Ticket #199 (assigned defect)
Tablewriter escaping break UTF-8 encoded strings
| Reported by: | cuboci@… | Owned by: | jtv |
|---|---|---|---|
| Priority: | normal | Milestone: | |
| Component: | other | Version: | |
| Severity: | normal | Keywords: | |
| Cc: |
Description
When using a tablewriter to fill some table I get double-encoded values in that table. Using the same string variables in an INSERT statement, everything works fine. The culprit seems to be (at first glance) the method
string pqxx::internal::Escape(const string &s, const string &null)
which does something like this for every character (thus treating many UTF-8 sequences as separate characters):
else if (unprintable(c))
{
R += "\\\\";
unsigned char u=c;
for (int n=2; n>=0; --n) R += tooctdigit(u,n);
}
Since umlauts in UTF-8 fall in the unprintable() category (< ' ' || > '~') they get escaped.
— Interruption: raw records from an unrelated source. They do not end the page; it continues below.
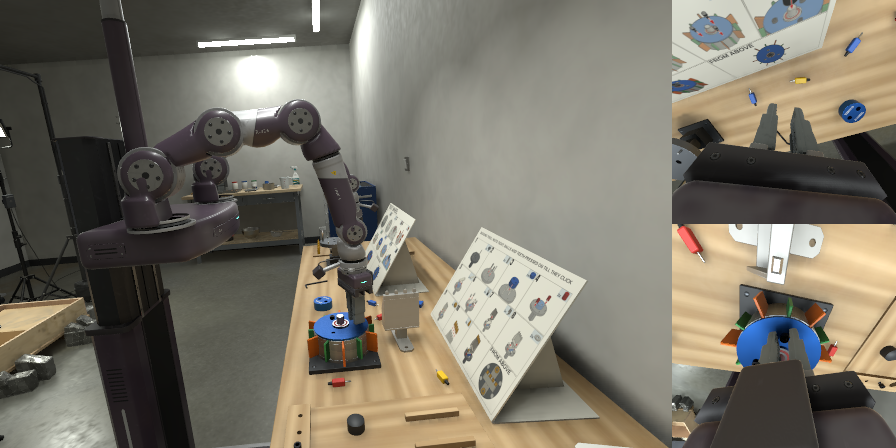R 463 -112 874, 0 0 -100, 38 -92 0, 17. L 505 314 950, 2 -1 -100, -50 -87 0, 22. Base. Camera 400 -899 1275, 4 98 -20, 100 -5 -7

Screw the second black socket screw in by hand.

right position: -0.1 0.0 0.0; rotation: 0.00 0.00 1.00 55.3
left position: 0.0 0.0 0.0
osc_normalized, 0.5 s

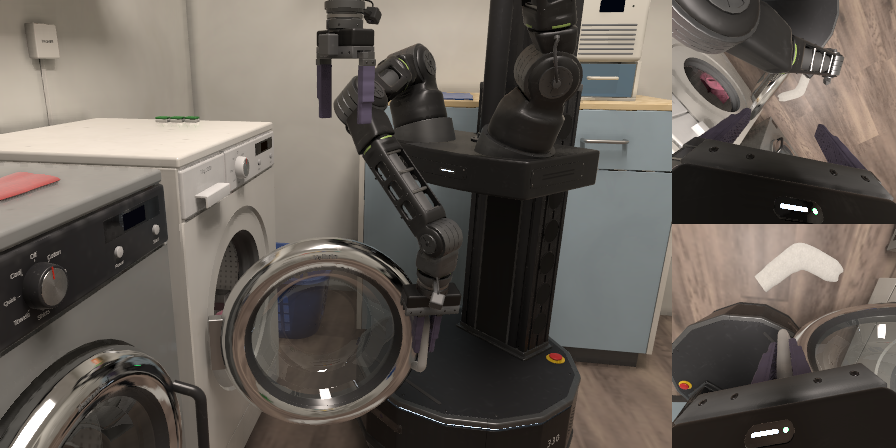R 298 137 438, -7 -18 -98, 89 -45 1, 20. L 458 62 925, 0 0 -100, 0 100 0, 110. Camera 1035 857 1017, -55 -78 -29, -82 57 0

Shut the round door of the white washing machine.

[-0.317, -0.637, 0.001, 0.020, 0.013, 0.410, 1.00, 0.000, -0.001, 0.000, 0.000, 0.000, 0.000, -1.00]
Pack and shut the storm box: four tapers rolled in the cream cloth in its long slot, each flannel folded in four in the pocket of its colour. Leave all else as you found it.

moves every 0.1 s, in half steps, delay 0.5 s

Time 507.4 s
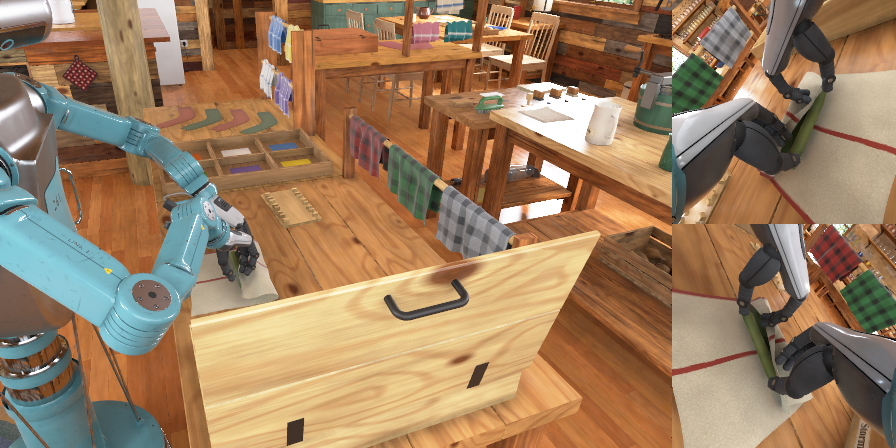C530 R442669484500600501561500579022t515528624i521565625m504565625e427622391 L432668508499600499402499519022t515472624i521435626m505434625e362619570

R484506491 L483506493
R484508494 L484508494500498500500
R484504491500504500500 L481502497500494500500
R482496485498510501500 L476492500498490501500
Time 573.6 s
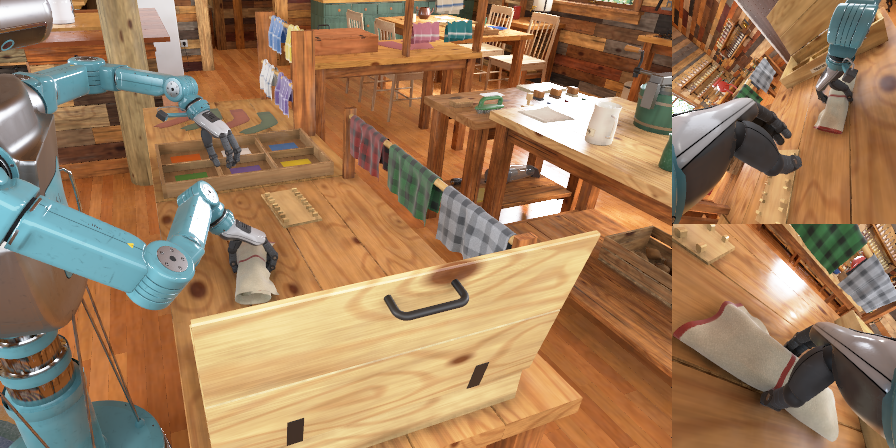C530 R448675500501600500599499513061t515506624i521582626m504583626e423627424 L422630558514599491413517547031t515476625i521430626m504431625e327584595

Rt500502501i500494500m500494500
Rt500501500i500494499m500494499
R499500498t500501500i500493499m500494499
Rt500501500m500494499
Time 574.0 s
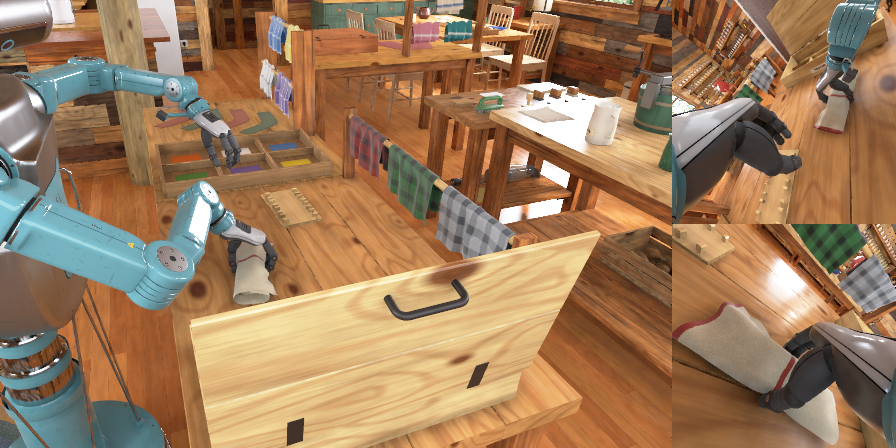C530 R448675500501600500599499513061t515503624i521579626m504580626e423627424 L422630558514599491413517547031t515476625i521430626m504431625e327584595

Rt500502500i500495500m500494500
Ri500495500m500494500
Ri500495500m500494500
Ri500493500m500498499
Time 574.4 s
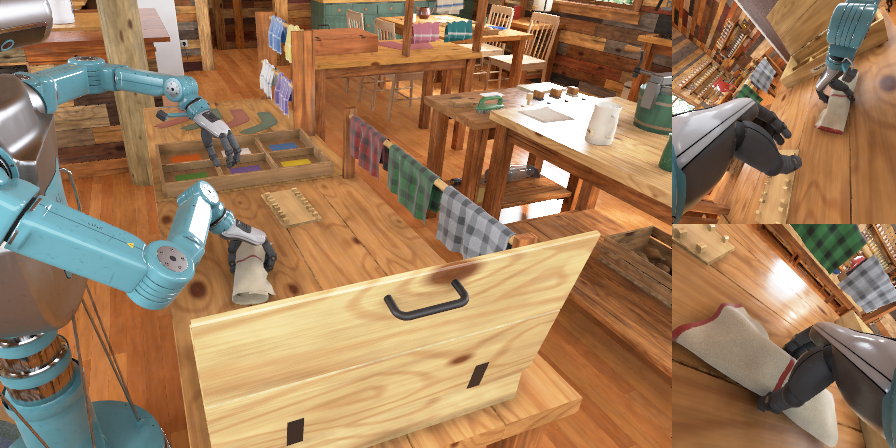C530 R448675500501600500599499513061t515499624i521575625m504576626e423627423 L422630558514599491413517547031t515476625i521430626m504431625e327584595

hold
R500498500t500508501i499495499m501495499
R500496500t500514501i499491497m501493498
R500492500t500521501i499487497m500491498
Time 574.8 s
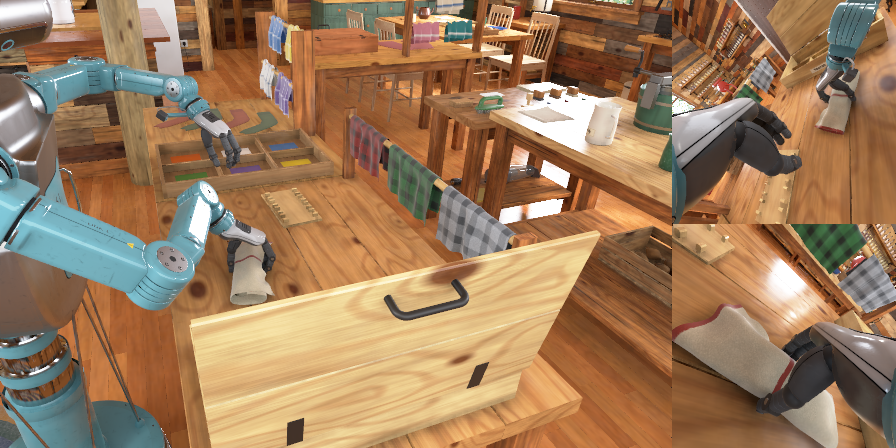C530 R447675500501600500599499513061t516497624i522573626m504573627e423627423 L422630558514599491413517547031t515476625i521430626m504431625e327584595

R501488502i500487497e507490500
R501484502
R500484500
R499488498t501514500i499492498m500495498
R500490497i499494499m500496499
I don't know if PostgreSQL chokes on that, but it seems likely. Usually, a COPY statement copes with unescaped UTF-8 characters just fine.
The client encoding is set to UNICODE (via set_client_encoding()), otherwise it wouldn't work with normal INSERTs.
Perhaps I'm doing something I shouldn't but right now I'm at a loss what that could be.
I've now tested this in psql with a COPY statement. Using UTF-8 characters directly works, encoding them as \303\274 (that's a German ü, for example) doesn't. So this might even be a bug in PostgreSQL itself. I don't know what the standard behaviour is supposed to be, though.